1.7 Egg Jig
Project Context
This jig was designed as part of my capstone project, built for an industry client. A signed NDA prevents disclosure of the machine's full function. With professor approval, the mechanical subsystems I personally designed are presented here.
For context, the system can be thought of as a 3-metre-long conveyor that carries eggs through a series of operations. The jig is the core carrier unit — it grips each egg individually and travels with it along the line.
My role
Responsible for all mechanical design, from initial concept sketches to final part geometry.

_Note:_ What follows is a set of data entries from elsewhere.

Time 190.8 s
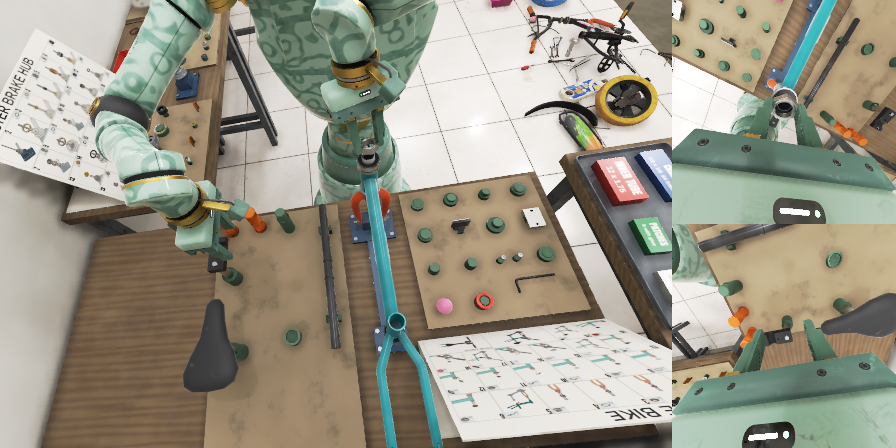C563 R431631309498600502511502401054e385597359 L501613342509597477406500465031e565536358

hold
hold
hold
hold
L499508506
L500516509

Before defining any geometry, we needed to characterise what we were designing around. A caliper placed beside each egg served as a scale reference. By measuring the known caliper dimension in pixels, I established the mm-per-pixel ratio and used it to measure egg length and width in ImageJ.
01 Scale Reference
Caliper set to a known dimension placed beside each egg. Establishes mm-per-pixel ratio for the photo.
02 Contour Analysis
The egg contour is determined by manipulating the image in the software. Pixel ratio applied to extract length and width.
03 Parameterisation
The length and width of the egg is determined. This experiment is repeated for 12 eggs. With these dimensions, jig dimensions are adjusted.
Challenge 1
The jig must hold each egg firmly enough to prevent movement during transport, without generating a clamping force that could crush the shell.
The eggshell failure load was determined analytically and set the upper bound for all jaw and spring design decisions.
Challenge 2
The design must comply with food-grade regulations. This required a hollow bottom panel and a fully open-frame structure so the jig can be cleaned thoroughly between production runs — with no internal cavities where residue could accumulate.
Challenge 3
The jaws must open and close automatically as the jig travels the conveyor — with no powered actuator mounted on the jig itself. The mechanism must be entirely passive, reliable, and low-friction over millions of cycles.
How it works
Eggs are delivered to the jig by falling from above. The ring at the bottom is designed to absorb this impact, preventing shell fracture on arrival.
Once clamped, the egg is centred in the lower ring while the jaws maintain a controlled force from both sides. Both jaws default to closed via springs, each anchored to the base plate with a shoulder bolt.
The base has an open-frame, hollow-bottom design to accommodate a downstream operation (undisclosed per NDA) and to allow thorough cleaning between runs.
The full assembly mounts to the conveyor chain through four food-safe bolts. Jaw opening is passive, a follower track on the frame contacts bearings on the jaw shafts, acting as cam followers.
Default — Closed
Jaws held shut by spring force.
Half Open
As conveyor moves, follower track opens the jaws.
Fully Open
Jaws fully retracted. Egg can be received from the orientation conveyor or released.